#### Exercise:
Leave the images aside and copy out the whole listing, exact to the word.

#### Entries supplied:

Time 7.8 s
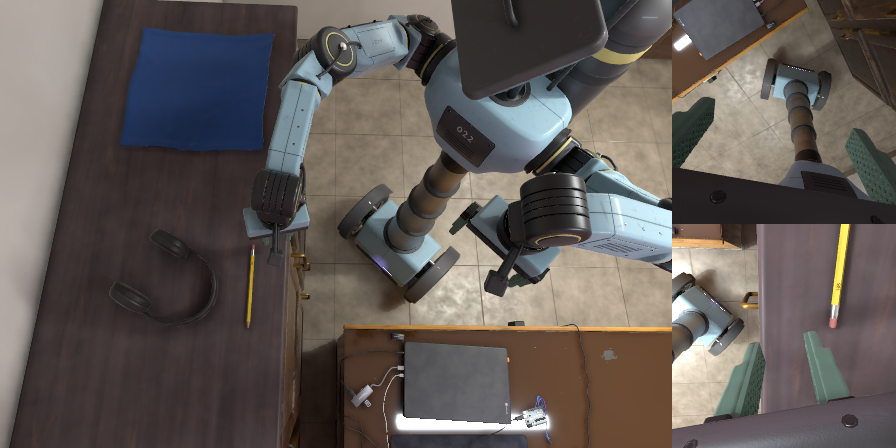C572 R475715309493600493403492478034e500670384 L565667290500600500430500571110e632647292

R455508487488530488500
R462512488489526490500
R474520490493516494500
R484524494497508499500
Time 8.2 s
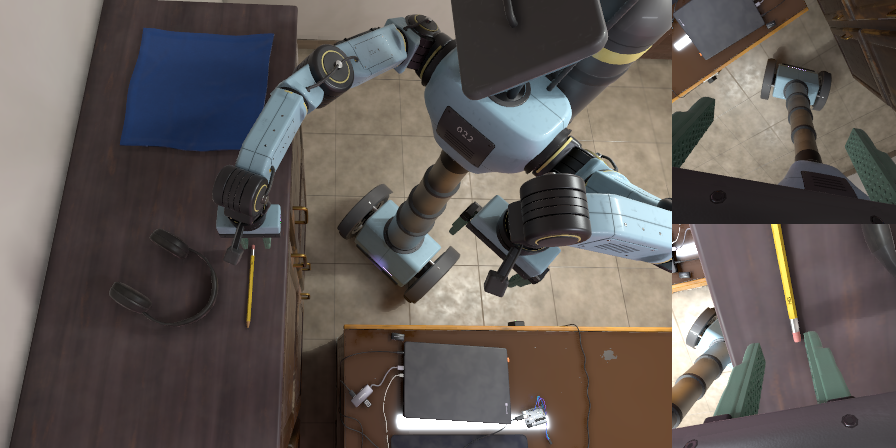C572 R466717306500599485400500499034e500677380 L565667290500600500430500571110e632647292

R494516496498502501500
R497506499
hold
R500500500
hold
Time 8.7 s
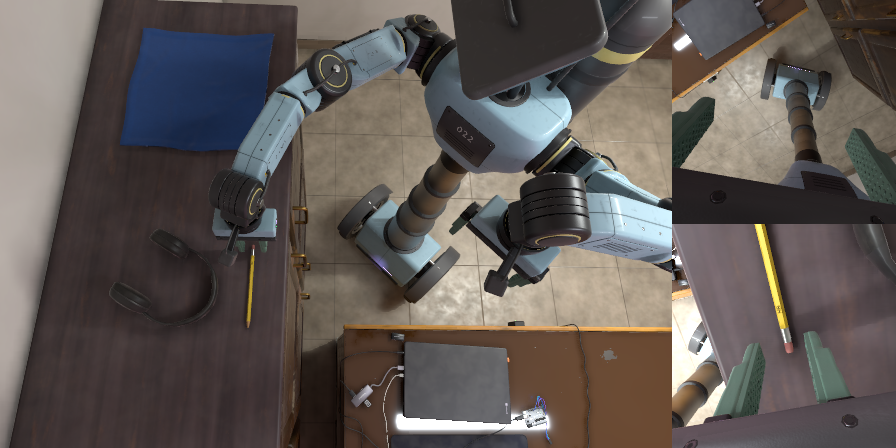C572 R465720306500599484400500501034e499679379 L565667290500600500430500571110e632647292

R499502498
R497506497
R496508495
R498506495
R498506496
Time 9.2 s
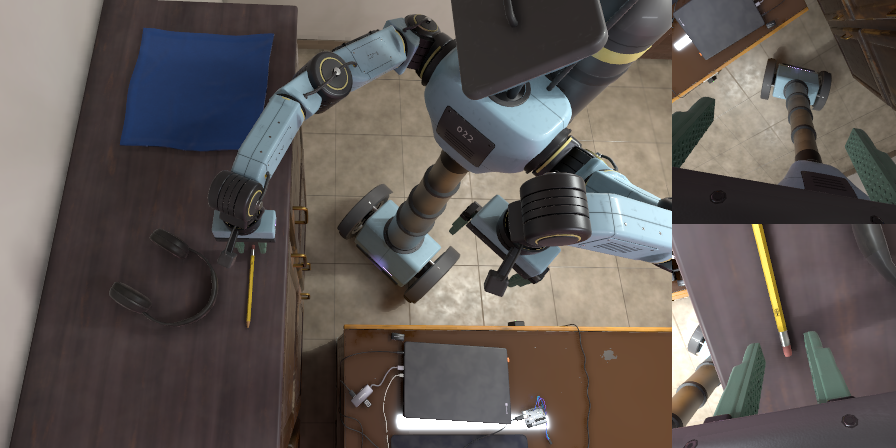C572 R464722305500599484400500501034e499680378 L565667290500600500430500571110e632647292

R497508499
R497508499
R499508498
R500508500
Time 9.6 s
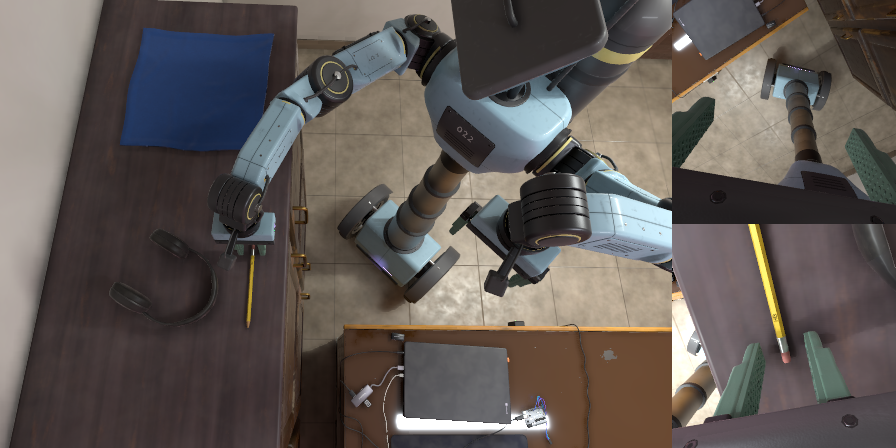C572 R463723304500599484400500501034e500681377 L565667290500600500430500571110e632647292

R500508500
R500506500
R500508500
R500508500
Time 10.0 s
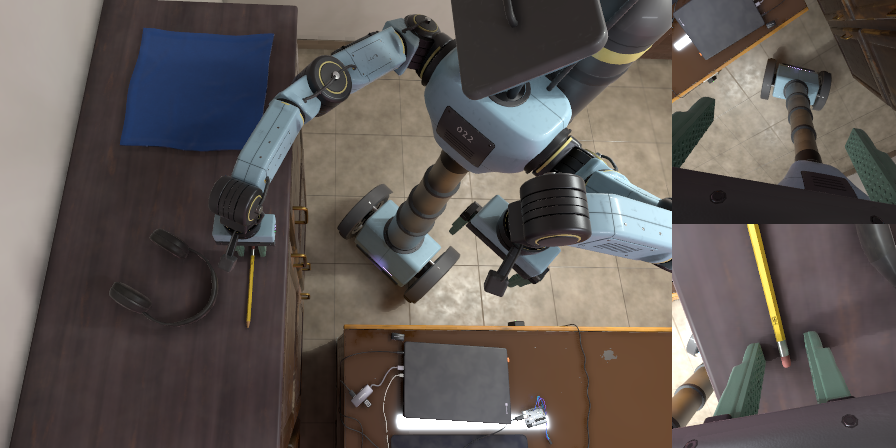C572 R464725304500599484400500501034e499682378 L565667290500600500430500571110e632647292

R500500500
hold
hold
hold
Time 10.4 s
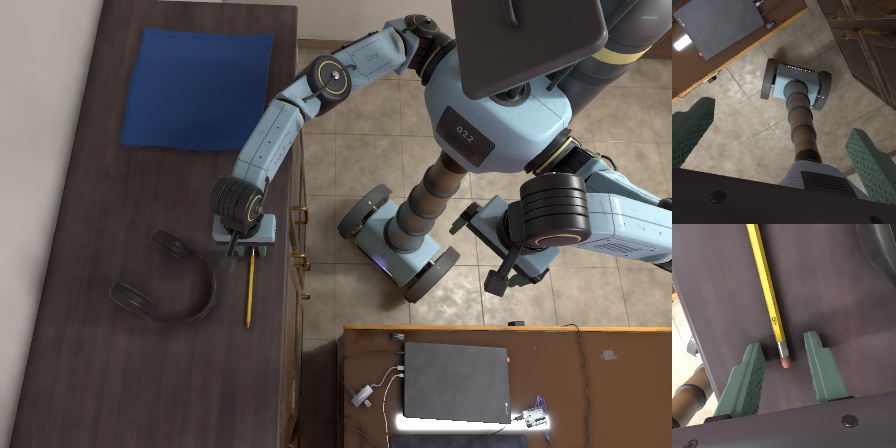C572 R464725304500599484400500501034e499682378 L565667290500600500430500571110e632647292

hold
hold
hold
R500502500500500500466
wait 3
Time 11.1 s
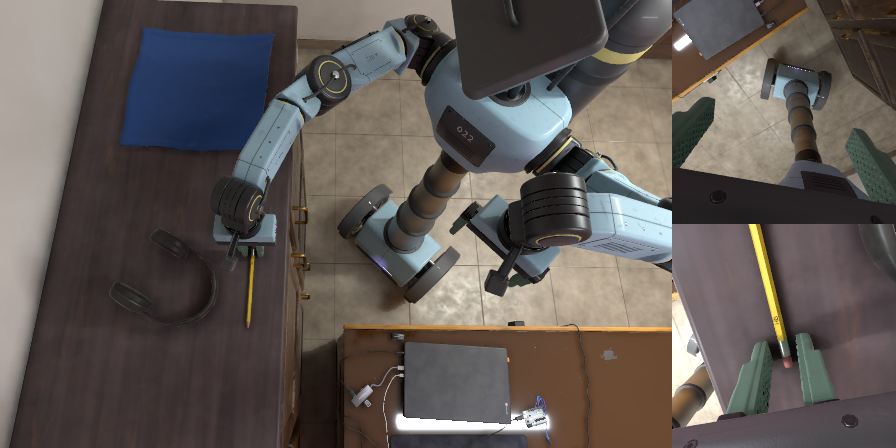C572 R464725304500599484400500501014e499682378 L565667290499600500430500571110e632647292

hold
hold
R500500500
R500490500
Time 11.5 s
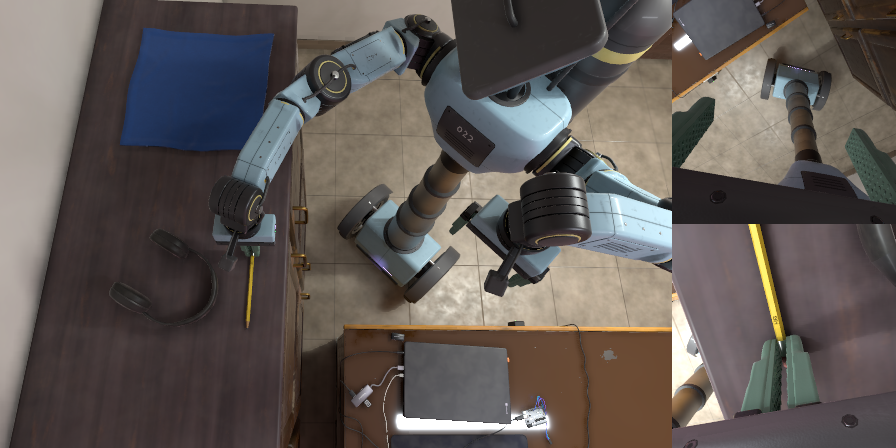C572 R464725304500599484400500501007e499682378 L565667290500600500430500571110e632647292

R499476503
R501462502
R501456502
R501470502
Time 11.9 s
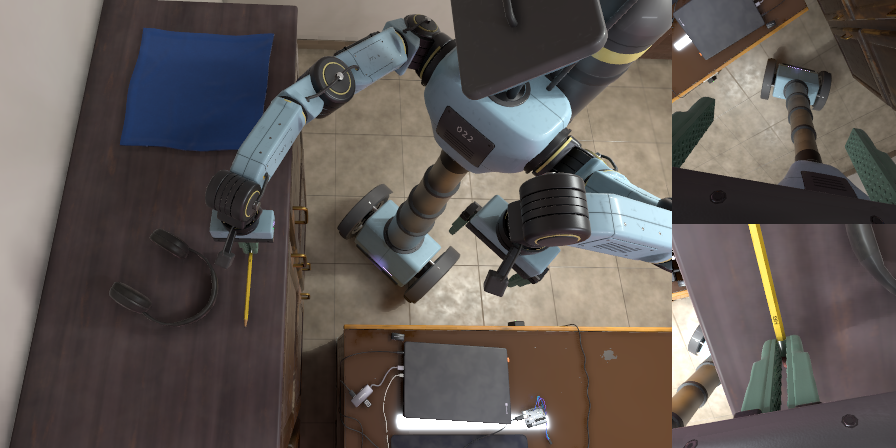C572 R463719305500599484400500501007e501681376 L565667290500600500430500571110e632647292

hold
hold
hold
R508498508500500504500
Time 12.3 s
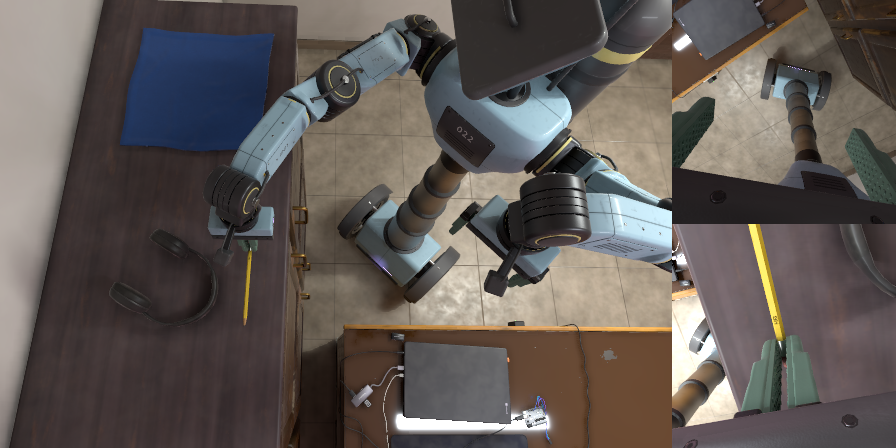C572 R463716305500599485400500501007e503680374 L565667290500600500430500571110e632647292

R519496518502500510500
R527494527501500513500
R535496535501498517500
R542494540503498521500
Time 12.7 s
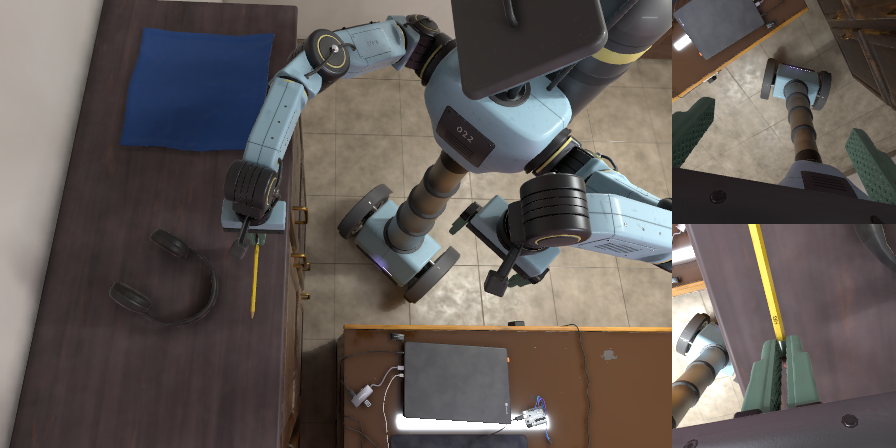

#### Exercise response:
Time 7.8 s
C572 R475715309493600493403492478034e500670384 L565667290500600500430500571110e632647292

R455508487488530488500
R462512488489526490500
R474520490493516494500
R484524494497508499500
Time 8.2 s
C572 R466717306500599485400500499034e500677380 L565667290500600500430500571110e632647292

R494516496498502501500
R497506499
hold
R500500500
hold
Time 8.7 s
C572 R465720306500599484400500501034e499679379 L565667290500600500430500571110e632647292

R499502498
R497506497
R496508495
R498506495
R498506496
Time 9.2 s
C572 R464722305500599484400500501034e499680378 L565667290500600500430500571110e632647292

R497508499
R497508499
R499508498
R500508500
Time 9.6 s
C572 R463723304500599484400500501034e500681377 L565667290500600500430500571110e632647292

R500508500
R500506500
R500508500
R500508500
Time 10.0 s
C572 R464725304500599484400500501034e499682378 L565667290500600500430500571110e632647292

R500500500
hold
hold
hold
Time 10.4 s
C572 R464725304500599484400500501034e499682378 L565667290500600500430500571110e632647292

hold
hold
hold
R500502500500500500466
wait 3
Time 11.1 s
C572 R464725304500599484400500501014e499682378 L565667290499600500430500571110e632647292

hold
hold
R500500500
R500490500
Time 11.5 s
C572 R464725304500599484400500501007e499682378 L565667290500600500430500571110e632647292

R499476503
R501462502
R501456502
R501470502
Time 11.9 s
C572 R463719305500599484400500501007e501681376 L565667290500600500430500571110e632647292

hold
hold
hold
R508498508500500504500
Time 12.3 s
C572 R463716305500599485400500501007e503680374 L565667290500600500430500571110e632647292

R519496518502500510500
R527494527501500513500
R535496535501498517500
R542494540503498521500
Time 12.7 s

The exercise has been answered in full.